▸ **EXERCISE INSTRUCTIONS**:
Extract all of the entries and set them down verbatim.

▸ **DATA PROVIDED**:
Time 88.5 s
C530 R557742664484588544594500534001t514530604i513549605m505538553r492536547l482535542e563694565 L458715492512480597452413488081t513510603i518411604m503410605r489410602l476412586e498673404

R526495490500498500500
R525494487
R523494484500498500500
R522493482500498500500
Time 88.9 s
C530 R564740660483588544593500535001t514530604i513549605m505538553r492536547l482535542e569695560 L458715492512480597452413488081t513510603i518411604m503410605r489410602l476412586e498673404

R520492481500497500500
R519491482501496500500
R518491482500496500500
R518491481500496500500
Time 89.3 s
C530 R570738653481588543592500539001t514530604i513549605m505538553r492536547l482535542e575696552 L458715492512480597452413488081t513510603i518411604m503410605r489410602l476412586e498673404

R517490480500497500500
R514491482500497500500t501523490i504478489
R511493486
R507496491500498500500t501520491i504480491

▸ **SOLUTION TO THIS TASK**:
Time 88.5 s
C530 R557742664484588544594500534001t514530604i513549605m505538553r492536547l482535542e563694565 L458715492512480597452413488081t513510603i518411604m503410605r489410602l476412586e498673404

R526495490500498500500
R525494487
R523494484500498500500
R522493482500498500500
Time 88.9 s
C530 R564740660483588544593500535001t514530604i513549605m505538553r492536547l482535542e569695560 L458715492512480597452413488081t513510603i518411604m503410605r489410602l476412586e498673404

R520492481500497500500
R519491482501496500500
R518491482500496500500
R518491481500496500500
Time 89.3 s
C530 R570738653481588543592500539001t514530604i513549605m505538553r492536547l482535542e575696552 L458715492512480597452413488081t513510603i518411604m503410605r489410602l476412586e498673404

R517490480500497500500
R514491482500497500500t501523490i504478489
R511493486
R507496491500498500500t501520491i504480491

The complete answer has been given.